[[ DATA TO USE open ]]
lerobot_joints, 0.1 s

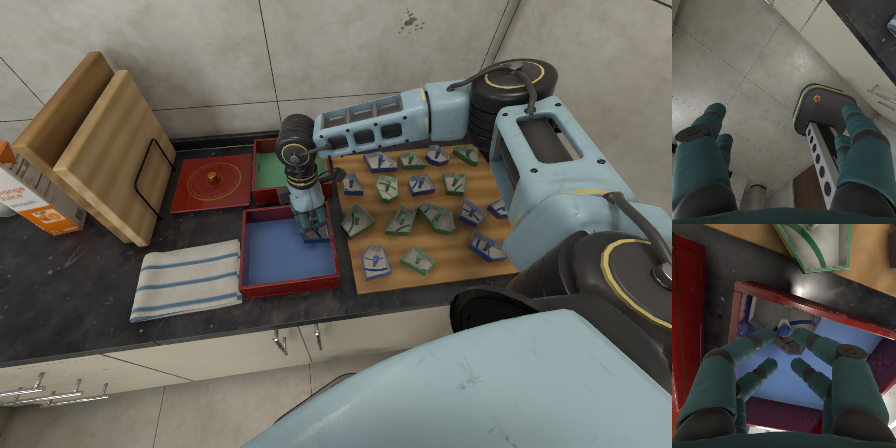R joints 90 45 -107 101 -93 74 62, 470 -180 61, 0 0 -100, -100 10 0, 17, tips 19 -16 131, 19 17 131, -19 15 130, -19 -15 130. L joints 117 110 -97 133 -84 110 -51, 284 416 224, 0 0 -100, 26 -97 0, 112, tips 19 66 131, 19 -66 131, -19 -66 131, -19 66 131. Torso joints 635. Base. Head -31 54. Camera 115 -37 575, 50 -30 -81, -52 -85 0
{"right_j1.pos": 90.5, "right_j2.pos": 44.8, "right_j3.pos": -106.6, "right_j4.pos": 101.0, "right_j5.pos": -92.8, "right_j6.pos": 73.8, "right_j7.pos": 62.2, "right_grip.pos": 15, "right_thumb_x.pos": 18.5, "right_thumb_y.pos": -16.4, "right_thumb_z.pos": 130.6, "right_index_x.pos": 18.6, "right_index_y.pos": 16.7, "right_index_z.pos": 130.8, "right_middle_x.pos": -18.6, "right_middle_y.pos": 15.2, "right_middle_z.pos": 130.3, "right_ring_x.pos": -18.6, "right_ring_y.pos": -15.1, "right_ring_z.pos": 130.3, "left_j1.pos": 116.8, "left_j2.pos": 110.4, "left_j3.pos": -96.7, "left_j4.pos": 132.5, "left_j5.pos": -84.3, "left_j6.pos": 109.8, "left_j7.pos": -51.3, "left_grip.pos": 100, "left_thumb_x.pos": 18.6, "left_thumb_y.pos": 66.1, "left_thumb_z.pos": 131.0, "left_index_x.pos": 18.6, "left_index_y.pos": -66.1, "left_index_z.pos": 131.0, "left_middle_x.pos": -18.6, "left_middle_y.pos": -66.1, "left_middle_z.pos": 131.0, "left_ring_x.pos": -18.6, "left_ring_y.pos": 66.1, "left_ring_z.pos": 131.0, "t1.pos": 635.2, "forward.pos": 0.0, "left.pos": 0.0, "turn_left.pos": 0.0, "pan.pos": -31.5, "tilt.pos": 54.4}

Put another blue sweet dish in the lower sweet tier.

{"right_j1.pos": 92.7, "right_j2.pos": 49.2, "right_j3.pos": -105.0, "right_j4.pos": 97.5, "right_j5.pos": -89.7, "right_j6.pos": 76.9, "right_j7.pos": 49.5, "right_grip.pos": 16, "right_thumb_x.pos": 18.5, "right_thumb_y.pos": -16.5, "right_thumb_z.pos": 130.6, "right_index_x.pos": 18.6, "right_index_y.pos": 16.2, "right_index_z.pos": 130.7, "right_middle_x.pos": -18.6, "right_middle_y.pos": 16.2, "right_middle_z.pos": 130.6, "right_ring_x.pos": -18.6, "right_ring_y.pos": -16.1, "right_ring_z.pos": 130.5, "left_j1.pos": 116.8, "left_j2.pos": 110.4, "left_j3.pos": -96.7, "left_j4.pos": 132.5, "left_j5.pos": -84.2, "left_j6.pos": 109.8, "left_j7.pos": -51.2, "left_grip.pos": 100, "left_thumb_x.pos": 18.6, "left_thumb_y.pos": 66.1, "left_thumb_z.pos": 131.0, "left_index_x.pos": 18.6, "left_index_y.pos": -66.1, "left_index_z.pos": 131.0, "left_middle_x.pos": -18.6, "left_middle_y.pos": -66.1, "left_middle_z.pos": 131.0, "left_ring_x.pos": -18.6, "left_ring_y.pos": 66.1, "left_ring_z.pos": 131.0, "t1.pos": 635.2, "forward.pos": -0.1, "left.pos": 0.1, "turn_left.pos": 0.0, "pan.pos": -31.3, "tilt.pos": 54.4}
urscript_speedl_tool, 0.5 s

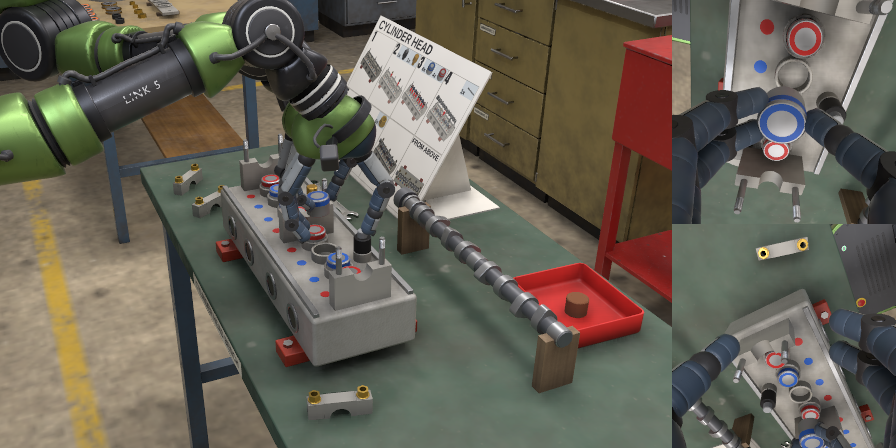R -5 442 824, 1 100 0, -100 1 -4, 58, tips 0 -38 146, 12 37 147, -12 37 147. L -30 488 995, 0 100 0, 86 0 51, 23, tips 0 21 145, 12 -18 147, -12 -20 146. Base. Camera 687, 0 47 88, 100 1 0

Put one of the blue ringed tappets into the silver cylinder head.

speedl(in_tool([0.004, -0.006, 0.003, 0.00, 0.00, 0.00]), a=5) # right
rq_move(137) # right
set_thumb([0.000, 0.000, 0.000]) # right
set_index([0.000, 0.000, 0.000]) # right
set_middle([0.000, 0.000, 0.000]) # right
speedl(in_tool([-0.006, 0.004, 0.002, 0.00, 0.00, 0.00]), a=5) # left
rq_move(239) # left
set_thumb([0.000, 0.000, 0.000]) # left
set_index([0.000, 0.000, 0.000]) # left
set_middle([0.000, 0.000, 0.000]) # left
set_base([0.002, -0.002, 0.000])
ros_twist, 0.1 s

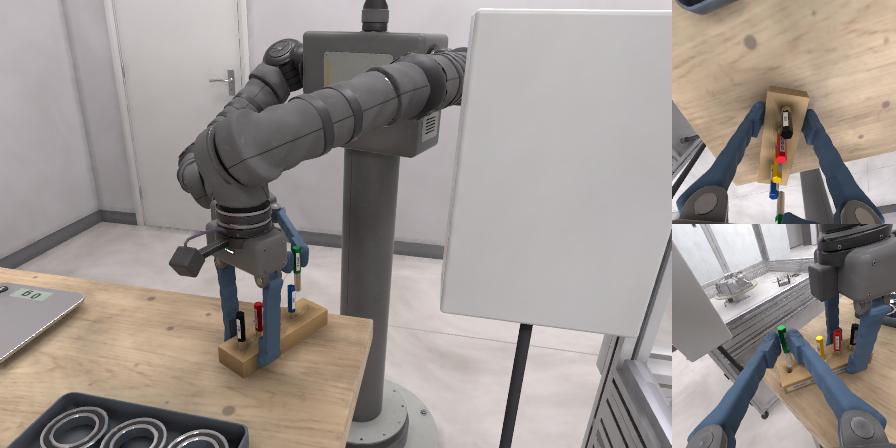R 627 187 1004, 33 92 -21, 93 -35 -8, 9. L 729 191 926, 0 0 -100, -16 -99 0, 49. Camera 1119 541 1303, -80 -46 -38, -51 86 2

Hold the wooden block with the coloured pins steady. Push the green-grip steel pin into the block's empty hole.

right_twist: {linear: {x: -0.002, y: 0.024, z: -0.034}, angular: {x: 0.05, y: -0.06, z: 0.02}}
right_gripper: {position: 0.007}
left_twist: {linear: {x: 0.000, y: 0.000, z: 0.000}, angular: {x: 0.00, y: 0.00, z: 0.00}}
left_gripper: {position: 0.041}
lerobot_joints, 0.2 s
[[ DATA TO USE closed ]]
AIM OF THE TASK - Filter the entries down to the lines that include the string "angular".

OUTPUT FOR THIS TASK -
right_twist: {linear: {x: -0.002, y: 0.024, z: -0.034}, angular: {x: 0.05, y: -0.06, z: 0.02}}
left_twist: {linear: {x: 0.000, y: 0.000, z: 0.000}, angular: {x: 0.00, y: 0.00, z: 0.00}}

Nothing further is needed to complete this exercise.